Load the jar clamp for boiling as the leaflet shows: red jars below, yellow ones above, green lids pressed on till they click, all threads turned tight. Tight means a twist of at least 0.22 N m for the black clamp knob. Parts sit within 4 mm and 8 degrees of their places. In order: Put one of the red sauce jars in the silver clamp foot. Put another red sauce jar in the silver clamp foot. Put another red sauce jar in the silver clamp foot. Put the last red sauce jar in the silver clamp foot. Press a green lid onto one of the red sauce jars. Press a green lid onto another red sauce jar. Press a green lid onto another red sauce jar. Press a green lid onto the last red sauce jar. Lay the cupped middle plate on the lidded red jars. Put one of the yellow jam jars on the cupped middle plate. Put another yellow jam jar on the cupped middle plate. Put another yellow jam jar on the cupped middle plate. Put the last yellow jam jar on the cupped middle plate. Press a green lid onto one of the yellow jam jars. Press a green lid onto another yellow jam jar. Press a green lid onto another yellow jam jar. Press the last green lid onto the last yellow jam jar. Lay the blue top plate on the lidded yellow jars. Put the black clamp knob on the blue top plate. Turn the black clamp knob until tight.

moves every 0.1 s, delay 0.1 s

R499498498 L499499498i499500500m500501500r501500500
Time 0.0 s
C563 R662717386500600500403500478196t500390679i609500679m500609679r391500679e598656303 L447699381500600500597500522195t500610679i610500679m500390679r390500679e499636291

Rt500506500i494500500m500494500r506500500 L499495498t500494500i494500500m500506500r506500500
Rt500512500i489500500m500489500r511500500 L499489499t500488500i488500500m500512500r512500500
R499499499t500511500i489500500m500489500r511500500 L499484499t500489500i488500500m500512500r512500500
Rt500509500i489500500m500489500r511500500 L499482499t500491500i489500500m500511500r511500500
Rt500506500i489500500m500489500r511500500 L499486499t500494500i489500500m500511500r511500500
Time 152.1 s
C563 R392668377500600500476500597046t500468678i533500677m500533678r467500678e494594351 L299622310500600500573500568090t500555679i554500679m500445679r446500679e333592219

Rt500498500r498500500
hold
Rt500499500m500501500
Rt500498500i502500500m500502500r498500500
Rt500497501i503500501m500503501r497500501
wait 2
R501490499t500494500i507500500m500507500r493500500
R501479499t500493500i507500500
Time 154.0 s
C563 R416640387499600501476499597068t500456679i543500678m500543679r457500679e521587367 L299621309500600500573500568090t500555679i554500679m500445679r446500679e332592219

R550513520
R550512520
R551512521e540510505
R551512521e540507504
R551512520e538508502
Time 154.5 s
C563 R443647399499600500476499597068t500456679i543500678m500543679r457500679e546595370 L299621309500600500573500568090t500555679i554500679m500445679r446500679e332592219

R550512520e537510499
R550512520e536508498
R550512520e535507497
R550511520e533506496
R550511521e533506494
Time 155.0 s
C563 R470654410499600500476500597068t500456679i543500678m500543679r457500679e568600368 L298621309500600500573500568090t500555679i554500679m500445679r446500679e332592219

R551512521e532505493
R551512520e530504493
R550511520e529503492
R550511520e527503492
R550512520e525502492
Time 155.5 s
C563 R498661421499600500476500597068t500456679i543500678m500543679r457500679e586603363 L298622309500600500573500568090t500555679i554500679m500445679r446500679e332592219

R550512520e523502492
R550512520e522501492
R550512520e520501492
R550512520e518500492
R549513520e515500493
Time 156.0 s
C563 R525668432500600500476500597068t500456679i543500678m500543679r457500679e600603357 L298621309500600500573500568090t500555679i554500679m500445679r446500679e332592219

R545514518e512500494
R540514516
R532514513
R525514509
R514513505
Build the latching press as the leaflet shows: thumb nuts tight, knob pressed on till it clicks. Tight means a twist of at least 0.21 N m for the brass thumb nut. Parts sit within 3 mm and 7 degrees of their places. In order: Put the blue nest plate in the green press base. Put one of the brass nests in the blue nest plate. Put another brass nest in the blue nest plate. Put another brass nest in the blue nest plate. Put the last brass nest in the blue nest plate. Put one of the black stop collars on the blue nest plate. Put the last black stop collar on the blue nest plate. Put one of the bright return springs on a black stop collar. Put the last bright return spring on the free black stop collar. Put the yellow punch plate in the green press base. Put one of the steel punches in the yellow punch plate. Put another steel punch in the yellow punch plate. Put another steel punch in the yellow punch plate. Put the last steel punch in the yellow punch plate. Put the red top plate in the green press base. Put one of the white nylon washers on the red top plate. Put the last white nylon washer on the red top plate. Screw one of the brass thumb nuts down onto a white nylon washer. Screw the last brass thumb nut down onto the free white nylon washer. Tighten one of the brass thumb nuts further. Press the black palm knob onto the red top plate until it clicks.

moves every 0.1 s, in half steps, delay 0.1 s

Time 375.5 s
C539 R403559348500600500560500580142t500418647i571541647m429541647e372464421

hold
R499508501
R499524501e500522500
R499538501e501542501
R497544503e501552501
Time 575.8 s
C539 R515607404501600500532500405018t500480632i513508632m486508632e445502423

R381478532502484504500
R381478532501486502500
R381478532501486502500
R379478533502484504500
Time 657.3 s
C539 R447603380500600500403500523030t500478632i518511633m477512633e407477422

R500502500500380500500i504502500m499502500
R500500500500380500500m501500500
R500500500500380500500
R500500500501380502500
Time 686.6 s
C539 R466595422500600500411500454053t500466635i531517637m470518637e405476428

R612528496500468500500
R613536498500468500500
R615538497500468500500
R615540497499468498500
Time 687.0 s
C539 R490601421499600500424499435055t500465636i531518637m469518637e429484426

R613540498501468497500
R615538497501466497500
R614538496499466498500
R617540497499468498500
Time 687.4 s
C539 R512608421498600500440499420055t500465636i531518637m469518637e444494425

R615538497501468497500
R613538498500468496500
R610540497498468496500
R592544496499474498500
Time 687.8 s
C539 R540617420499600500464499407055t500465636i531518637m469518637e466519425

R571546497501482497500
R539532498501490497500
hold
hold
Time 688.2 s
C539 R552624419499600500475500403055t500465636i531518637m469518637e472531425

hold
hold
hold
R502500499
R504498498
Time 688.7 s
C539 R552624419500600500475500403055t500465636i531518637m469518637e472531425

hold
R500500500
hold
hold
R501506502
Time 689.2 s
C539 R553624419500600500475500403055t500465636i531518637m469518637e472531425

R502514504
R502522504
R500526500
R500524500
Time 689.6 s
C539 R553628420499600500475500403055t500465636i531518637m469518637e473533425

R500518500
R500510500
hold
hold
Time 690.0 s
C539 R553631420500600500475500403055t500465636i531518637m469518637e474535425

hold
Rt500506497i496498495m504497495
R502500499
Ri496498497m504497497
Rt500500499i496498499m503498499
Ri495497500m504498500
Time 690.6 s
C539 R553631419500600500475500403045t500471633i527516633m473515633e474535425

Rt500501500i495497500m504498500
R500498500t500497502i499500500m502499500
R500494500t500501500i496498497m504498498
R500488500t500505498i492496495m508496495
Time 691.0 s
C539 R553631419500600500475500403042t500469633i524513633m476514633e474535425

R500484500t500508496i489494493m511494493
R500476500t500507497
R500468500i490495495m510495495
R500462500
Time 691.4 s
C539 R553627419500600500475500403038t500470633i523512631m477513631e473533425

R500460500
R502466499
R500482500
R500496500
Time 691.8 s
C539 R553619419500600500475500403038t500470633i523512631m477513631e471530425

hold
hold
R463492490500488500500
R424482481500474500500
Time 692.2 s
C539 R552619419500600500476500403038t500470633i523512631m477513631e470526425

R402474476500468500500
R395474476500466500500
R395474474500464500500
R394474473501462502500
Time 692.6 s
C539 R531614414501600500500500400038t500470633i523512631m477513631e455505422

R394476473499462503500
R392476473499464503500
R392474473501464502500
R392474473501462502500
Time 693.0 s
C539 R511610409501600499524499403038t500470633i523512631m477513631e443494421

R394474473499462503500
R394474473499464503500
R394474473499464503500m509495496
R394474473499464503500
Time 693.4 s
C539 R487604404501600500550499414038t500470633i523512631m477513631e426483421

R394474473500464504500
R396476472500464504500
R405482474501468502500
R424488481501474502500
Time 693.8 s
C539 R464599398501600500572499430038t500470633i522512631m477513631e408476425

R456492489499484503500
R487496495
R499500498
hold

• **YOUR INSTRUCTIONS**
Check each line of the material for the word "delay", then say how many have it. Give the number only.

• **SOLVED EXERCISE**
2